Well, it's the time of year again and I'm caught between all that love Valentine's day for all that it represents, those that are disgusted by the commercialism-- the "UNvalentine's Day" camp, those that celebrate Single Person Awareness day and all the other exhausted parents and 'parents' (in my case) of the world.

Tonight was our school Valentine's Day shindig. Cards were exchanged. Kids paired off. Adults flooded the kids' dance floor with horrifying moves and impressions of the giddy children. Ping pong was played.

The adults sat with other adults tonight so the kids could have some semblance of privacy for a bit. It came as no surprise that I sat at the dinner table spending most of the meal crafting clever sentences out of Necco conversation hearts for a friend. This of course is a new phenomenon. I never before realized that Necco had created hearts with the word AND on it for its value as a conjunction. I suppose I envisioned it as a snarky way to spurn a suitor's plea.

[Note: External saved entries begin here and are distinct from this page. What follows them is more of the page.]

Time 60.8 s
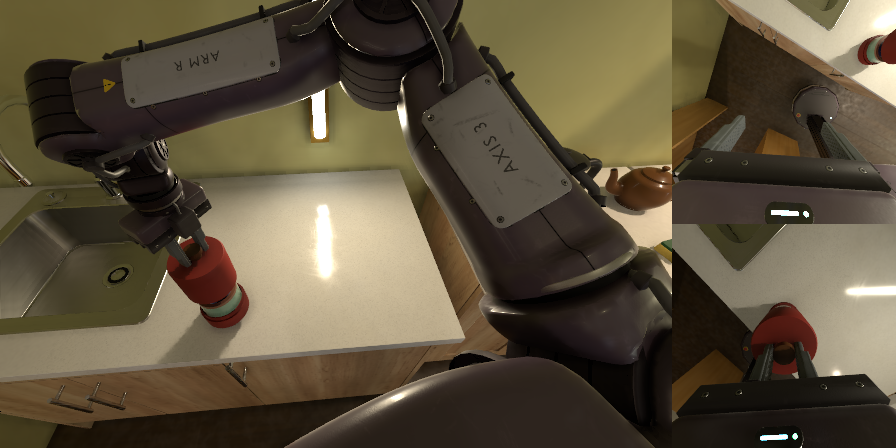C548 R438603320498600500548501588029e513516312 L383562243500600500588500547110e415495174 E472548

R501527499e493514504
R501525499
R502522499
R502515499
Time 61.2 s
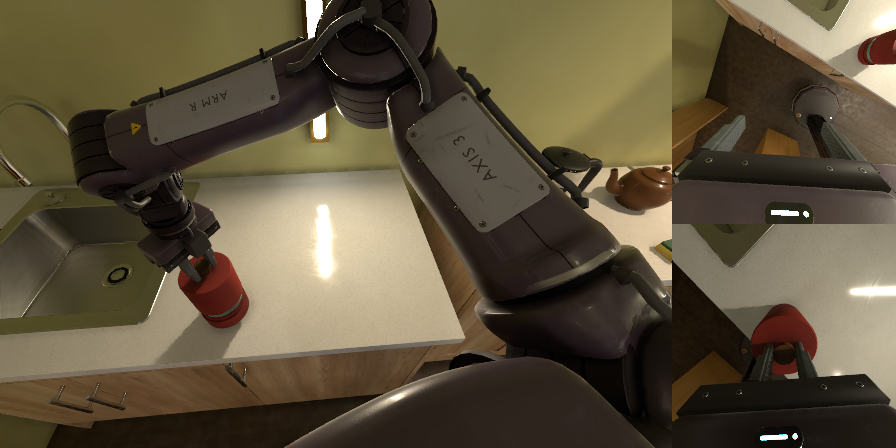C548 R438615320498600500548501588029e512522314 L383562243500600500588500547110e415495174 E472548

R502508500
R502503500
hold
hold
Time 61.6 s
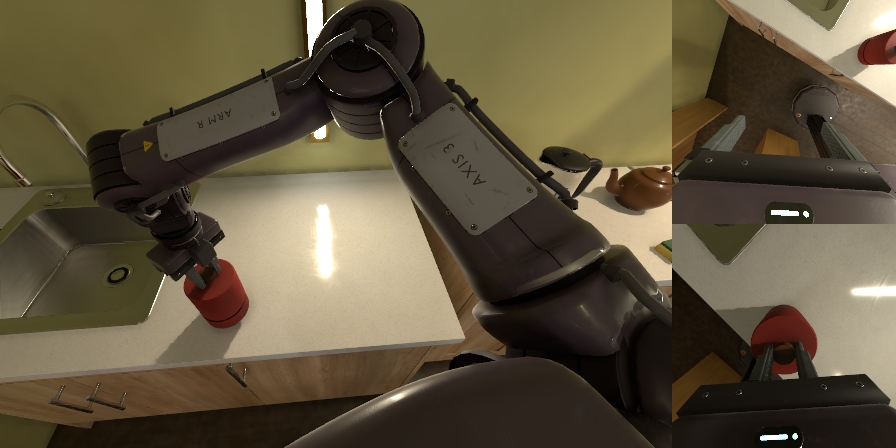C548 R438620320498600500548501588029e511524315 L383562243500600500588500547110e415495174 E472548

"Oh Larissa, I'd do anything for you! I'd climb mountains! I'd cross oceans!"

"...And?"

Well, anyway. Soon enough, I'd found a heart that said TO. And there you have it. Once the meal finished, my place setting transformed into this:

I pooled hearts from other tables and began to create.

I think my favorite expression from the hearts is definitely MAN MAN. Hot. That's my new pick up line. Let's kiss and bear hug and smile, Man Man. What red blooded male could resist such verbal stimulus?There's a fiesty one.

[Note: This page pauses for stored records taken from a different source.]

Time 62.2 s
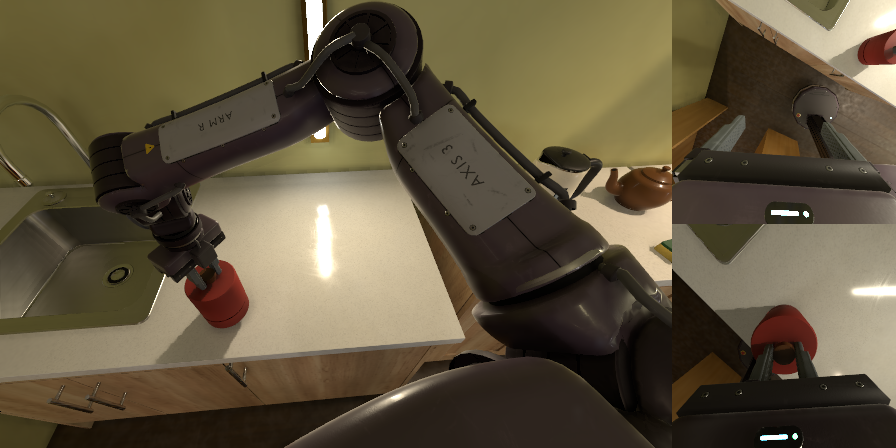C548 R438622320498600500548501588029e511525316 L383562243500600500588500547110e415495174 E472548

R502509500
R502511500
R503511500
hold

I exhausted all amusing possibilities after this. If Necco thinks that AND and TO were enough to satisfy the conjunction and preposition needs of this sentence crafting enterprise, they are quite mistaken. Not real big on the verb collection either. ASK ME, SWEET TALK, CALL ME, DREAM and LOVE just aren't going to cut it.

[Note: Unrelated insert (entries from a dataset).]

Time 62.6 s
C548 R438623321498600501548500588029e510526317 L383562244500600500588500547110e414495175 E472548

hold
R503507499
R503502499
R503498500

So I turned to design. This was not as exciting but I did it nonetheless. The other option was to shake my booty to Soulja Boy in the other room. I'm sure the children were sorely disappointed. Sorely.Admire my artistry.

The candy heart lobster being my crowning achievement, the pinnacle of my career, I chose to retire and hang with the cool young teachers.

It wasn't long before my boss strolled by almost too casually and rolled an oversized pair of die onto the table before us.

"Let's wrestle"

"In the closet"

Cue shock and horror and squeals of delight. He then informed us that he'd confiscated them from an 8th grader this morning.

"Let's do it"

"On a chair"

Hahaha.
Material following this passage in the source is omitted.